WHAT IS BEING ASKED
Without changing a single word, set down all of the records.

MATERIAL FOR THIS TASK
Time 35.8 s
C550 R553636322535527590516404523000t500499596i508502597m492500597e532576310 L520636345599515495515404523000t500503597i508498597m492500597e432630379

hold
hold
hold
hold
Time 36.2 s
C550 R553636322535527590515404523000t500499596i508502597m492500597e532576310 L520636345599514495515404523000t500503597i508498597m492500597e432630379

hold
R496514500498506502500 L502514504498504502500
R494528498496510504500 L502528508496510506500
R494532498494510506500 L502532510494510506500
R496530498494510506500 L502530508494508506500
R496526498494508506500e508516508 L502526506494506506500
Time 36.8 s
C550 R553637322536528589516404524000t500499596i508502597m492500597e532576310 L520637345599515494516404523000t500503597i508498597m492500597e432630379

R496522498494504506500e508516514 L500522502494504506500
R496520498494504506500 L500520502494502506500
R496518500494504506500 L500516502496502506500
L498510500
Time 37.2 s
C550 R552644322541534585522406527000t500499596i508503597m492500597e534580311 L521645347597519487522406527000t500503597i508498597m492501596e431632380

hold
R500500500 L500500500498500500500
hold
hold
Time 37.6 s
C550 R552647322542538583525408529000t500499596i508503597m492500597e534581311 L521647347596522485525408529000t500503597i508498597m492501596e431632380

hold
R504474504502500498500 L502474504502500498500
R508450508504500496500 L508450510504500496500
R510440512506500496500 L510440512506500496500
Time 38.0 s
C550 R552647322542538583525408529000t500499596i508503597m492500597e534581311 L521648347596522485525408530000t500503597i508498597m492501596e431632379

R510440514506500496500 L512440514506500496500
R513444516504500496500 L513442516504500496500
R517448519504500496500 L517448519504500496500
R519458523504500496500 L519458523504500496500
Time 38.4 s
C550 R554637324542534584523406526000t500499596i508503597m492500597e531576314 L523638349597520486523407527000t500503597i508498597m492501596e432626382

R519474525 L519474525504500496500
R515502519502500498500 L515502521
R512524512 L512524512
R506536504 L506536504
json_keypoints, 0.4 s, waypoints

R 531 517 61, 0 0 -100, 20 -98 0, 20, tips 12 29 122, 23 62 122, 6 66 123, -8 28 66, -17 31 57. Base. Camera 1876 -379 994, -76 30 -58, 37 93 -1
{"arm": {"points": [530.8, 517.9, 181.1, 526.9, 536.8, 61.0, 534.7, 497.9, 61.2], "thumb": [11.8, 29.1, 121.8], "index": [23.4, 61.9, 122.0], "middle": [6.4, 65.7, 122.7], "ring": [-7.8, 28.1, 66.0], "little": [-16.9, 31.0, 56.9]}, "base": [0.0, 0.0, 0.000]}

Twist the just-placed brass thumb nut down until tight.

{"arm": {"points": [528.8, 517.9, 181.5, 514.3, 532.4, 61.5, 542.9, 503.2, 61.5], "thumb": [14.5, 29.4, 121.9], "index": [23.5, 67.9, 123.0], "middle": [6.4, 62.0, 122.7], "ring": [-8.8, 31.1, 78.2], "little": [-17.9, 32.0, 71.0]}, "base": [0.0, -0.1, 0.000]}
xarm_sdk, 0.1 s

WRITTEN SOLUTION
Time 35.8 s
C550 R553636322535527590516404523000t500499596i508502597m492500597e532576310 L520636345599515495515404523000t500503597i508498597m492500597e432630379

hold
hold
hold
hold
Time 36.2 s
C550 R553636322535527590515404523000t500499596i508502597m492500597e532576310 L520636345599514495515404523000t500503597i508498597m492500597e432630379

hold
R496514500498506502500 L502514504498504502500
R494528498496510504500 L502528508496510506500
R494532498494510506500 L502532510494510506500
R496530498494510506500 L502530508494508506500
R496526498494508506500e508516508 L502526506494506506500
Time 36.8 s
C550 R553637322536528589516404524000t500499596i508502597m492500597e532576310 L520637345599515494516404523000t500503597i508498597m492500597e432630379

R496522498494504506500e508516514 L500522502494504506500
R496520498494504506500 L500520502494502506500
R496518500494504506500 L500516502496502506500
L498510500
Time 37.2 s
C550 R552644322541534585522406527000t500499596i508503597m492500597e534580311 L521645347597519487522406527000t500503597i508498597m492501596e431632380

hold
R500500500 L500500500498500500500
hold
hold
Time 37.6 s
C550 R552647322542538583525408529000t500499596i508503597m492500597e534581311 L521647347596522485525408529000t500503597i508498597m492501596e431632380

hold
R504474504502500498500 L502474504502500498500
R508450508504500496500 L508450510504500496500
R510440512506500496500 L510440512506500496500
Time 38.0 s
C550 R552647322542538583525408529000t500499596i508503597m492500597e534581311 L521648347596522485525408530000t500503597i508498597m492501596e431632379

R510440514506500496500 L512440514506500496500
R513444516504500496500 L513442516504500496500
R517448519504500496500 L517448519504500496500
R519458523504500496500 L519458523504500496500
Time 38.4 s
C550 R554637324542534584523406526000t500499596i508503597m492500597e531576314 L523638349597520486523407527000t500503597i508498597m492501596e432626382

R519474525 L519474525504500496500
R515502519502500498500 L515502521
R512524512 L512524512
R506536504 L506536504
json_keypoints, 0.4 s, waypoints

R 531 517 61, 0 0 -100, 20 -98 0, 20, tips 12 29 122, 23 62 122, 6 66 123, -8 28 66, -17 31 57. Base. Camera 1876 -379 994, -76 30 -58, 37 93 -1
{"arm": {"points": [530.8, 517.9, 181.1, 526.9, 536.8, 61.0, 534.7, 497.9, 61.2], "thumb": [11.8, 29.1, 121.8], "index": [23.4, 61.9, 122.0], "middle": [6.4, 65.7, 122.7], "ring": [-7.8, 28.1, 66.0], "little": [-16.9, 31.0, 56.9]}, "base": [0.0, 0.0, 0.000]}

Twist the just-placed brass thumb nut down until tight.

{"arm": {"points": [528.8, 517.9, 181.5, 514.3, 532.4, 61.5, 542.9, 503.2, 61.5], "thumb": [14.5, 29.4, 121.9], "index": [23.5, 67.9, 123.0], "middle": [6.4, 62.0, 122.7], "ring": [-8.8, 31.1, 78.2], "little": [-17.9, 32.0, 71.0]}, "base": [0.0, -0.1, 0.000]}
xarm_sdk, 0.1 s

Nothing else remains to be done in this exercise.